Wednesday, October 7, 2009

my birthday

Today is my birthday. I am 57 years old. Yay.

Now, I am not a Birthday Scrooge. I like having a good time on my birthday. I enjoy celebrating with good wishes from family, friends, cards, cake and ice cream...especially cake and ice cream, but since the first time I experienced pregnancy and childbirth (ooowwww), for me birthdays have shifted from celebrating the birthee (me) to celebrating the birthor (my mom). After I lived through all the months of morning sickness, fatigue, stretch marks, weight gain, labor, and delivery of my daughters, I gained new appreciation for my own mother's role in my birth-day.

Mom told me the story many times about when it came time to have me she was in the hospital in labor for 2 days with no result. She described how exhausted she was from the contractions and how the doc said I was laying crosswise in her body rather than head down ready to arrive. She told me how my dad told the doc if he didn't do something, and SOON, that he was taking her out of the hospital and taking her home--where we might both surely have died.

My mother told me how Dr Tull, under threat of bodily harm from my dad, finally took her into a delivery room and turned me around in her body with forceps that did great physical damage to her and bruised my head, face and shoulders badly. She told me how she, a frail 119 lb woman, nearly died giving birth to her first child. But she lived. And, I lived. Obviously.

When I was a kid, like most other children, my birthday was, "WHOO HOO!, MY birthday!" Hooray for me! As the first child and first niece, I was the hit of the party! It was fun and I loved it. But I always knew in the back of my mind that I had done nothing to get here. Why were people celebrating me?

It's great to have fun with the newborn's entry into her family's lives but I noticed that after a baby is finally here, the mother's effort and experience of pregnancy, labor and delivery are permanently set aside and the focus is shifted to only celebrating the child's arrival. Now, I realize the birth is the fruition of all the mother's experience. I know that having the baby is the whole point, and I understand celebrating. It's a great thing to have a new baby. Children are a gift from the Lord himself. No doubt. I just also think that we should not totally dismiss nearly a year of Mama's life.

There are a bunch of jokes about mothers who in "martyr-ly" fashion constantly remind their children, "I carried you for 9 months in my body and suffered for days in labor with you." There's fun in these humorous jabs, but I would like to see more of us stop and thoughtfully consider our mother's role in our birth. I know we have Mother's Day in May every year as a general appreciation time for mom, but your birthday-- my birthday-- is unique to our own mom's experience.

Every year before my mother died she called me late on that day or even the day after to wish me "Happy Birthday." Every single time she'd say, "I didn't forget you." I'd say, "Oh Mama, if you don't remember it, then nobody does!" Then, almost as though I'd given her some sort of permission, she'd tell me the story all over again. I loved hearing it.

Do you know the story of your very first birthday? That beautiful day when you arrived into this world? If it's possible, ask your Mom about that day and write down what she tells you. Ask her questions.

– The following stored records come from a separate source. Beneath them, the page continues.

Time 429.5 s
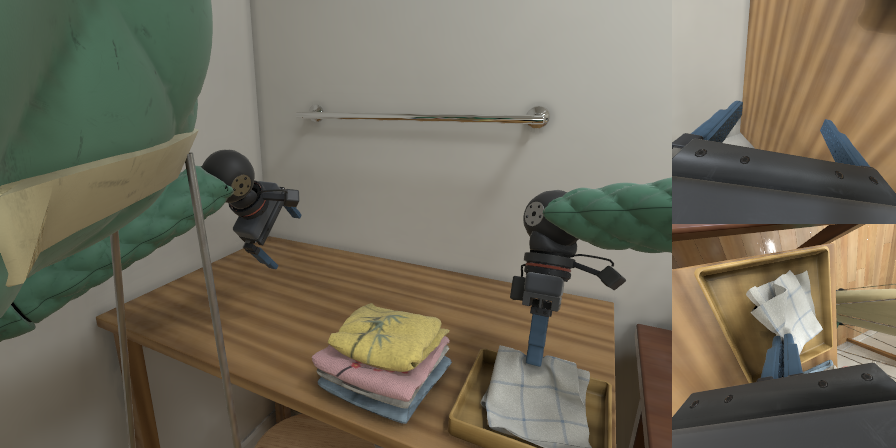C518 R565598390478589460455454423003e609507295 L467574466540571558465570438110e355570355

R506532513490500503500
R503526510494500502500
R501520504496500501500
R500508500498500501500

It doesn't have to be a perfect essay, just make it a written part of your history because you don't want to forget it.

Many of you have children or will have children one day and this memory is a great one to pass along. Go ahead. Ask your mom. Yes, you may hear about the drama and the pain and the fear she felt. But, it's a big deal to give birth and, for most, it's a blessed day she will never forget. It's the story of your beginning and a memory you will want to keep forever.

I don't know why the Lord specifically chose my mother for me, but I believe He did. And I don't know why Mom had to suffer so much for me to be born, but she did. My mother went through a lot of pain fifty-seven years ago today, and even though she's in heaven now, I still want to say, "Thank you, Mom. I appreciate everything you went through to bring me into this world."

Father, It's my birthday today and so I thank you for my mother. In your wisdom you gave me to her to bear and to raise. She did the best she knew to do. In your wisdom, you've also placed me in the center of my specific circle of family and friends and I appreciate them so very much. It's going to be a good day, Lord. You're better to me than anybody else! I love you so much.

Suz

1 comment:

Diane Mann said...

Suzanne,

First of all, let me say "Happy Birthday." I was truly moved by your writings on this very special day. We have a very similar story as my mother almost died in childbirth with me. I have always felt on birthdays it was the mother who somehow deserved the accolades, the cake, the ice-cream, the gifts, etc.

Today I join with you in celebrating your mom who God used in a marvelous way to bring such a special gift to the world, her daughter - you.

Enjoy your day, your family, your friends, the wonderful memories... celebrate life.